OBS. 2.—An accurate knowledge of words, and of their changes, is indispensable to a clear discernment of their proper combinations in sentences, according to the usage of the learned. Etymology, therefore, should be taught before syntax; but it should be chiefly taught by a direct analysis of entire sentences, and those so plainly written that the particular effect of every word may be clearly distinguished, and the meaning, whether intrinsic or relative, be discovered with precision. The parts of speech are usually named and defined with reference to the use of words in sentences; and, as the same word not unfrequently stands for several different parts of speech, the learner should be early taught to make for himself the proper application of the foregoing distribution, without recurrence to a dictionary, and without aid from his teacher. He who is endeavouring to acquaint himself with the grammar of a language which he can already read and understand, is placed in circumstances very different from those which attend the school-boy who is just beginning to construe some sentences of a foreign tongue. A frequent use of the dictionary may facilitate the progress of the one, while it delays that of the other. English grammar, it is hoped, may be learned directly from this book alone, with better success than can be expected when the attention of the learner is divided among several or many different works.

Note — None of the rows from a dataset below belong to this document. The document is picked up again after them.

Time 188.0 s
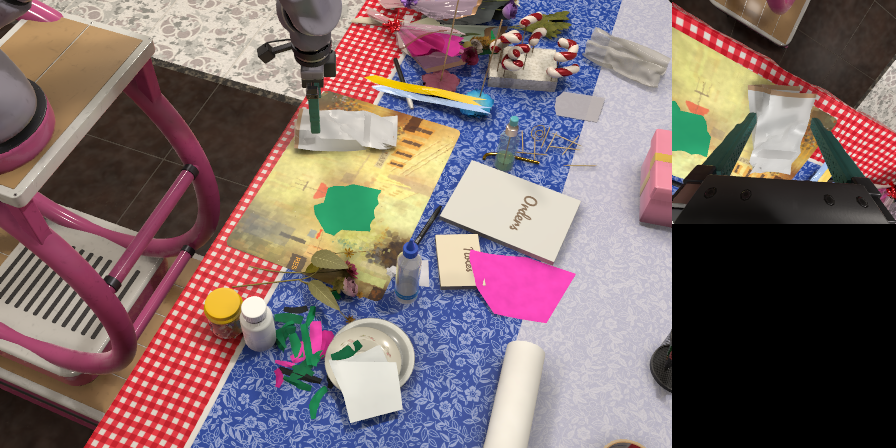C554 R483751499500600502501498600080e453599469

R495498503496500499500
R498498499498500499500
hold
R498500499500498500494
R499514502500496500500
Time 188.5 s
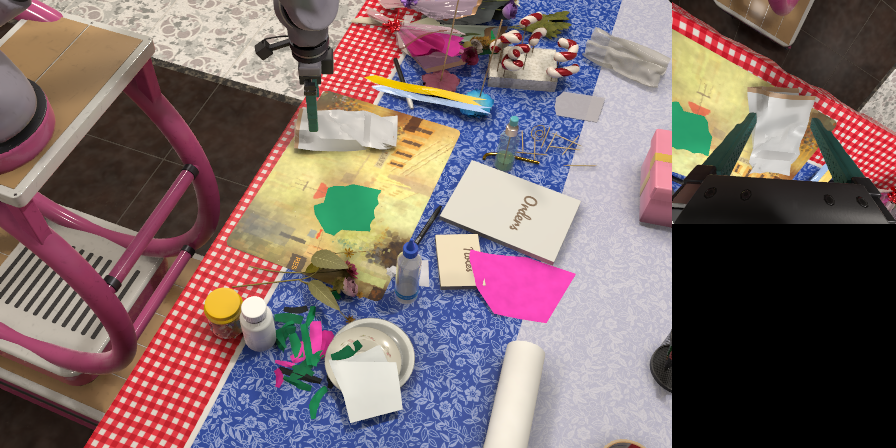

OBS. 3.—Dr. James P. Wilson, in speaking of the classification of words, observes, "The names of the distributive parts should either express, distinctly, the influence, which each class produces on sentences; or some other characteristic trait, by which the respective species of words may be distinguished, without danger of confusion. It is at least probable, that no distribution, sufficiently minute, can ever be made, of the parts of speech, which shall be wholly free from all objection. Hasty innovations, therefore, and crude conjectures, should not be permitted to disturb that course of grammatical instruction, which has been advancing in melioration, by the unremitting labours of thousands, through a series of ages."—Wilson's Essay on Gram., p. 66. Again: "The number of the parts of speech may be reduced, or enlarged, at pleasure; and the rules of syntax may be accommodated to such new arrangement. The best grammarians find it difficult, in practice, to distinguish, in some instances, adverbs, prepositions, and conjunctions; yet their effects are generally distinct. This inconvenience should be submitted to, since a less comprehensive distribution would be very unfavourable to a rational investigation of the meaning of English sentences."—Ib., p. 68. Again: "As and so have been also deemed substitutes, and resolved into other words. But if all abbreviations are to be restored to their primitive parts of speech, there will be a general revolution in the present systems of grammar; and the various improvements, which have sprung from convenience, or necessity, and been sanctioned by the usage of ancient times, must be retrenched, and anarchy in letters universally prevail."—Ib., p. 114.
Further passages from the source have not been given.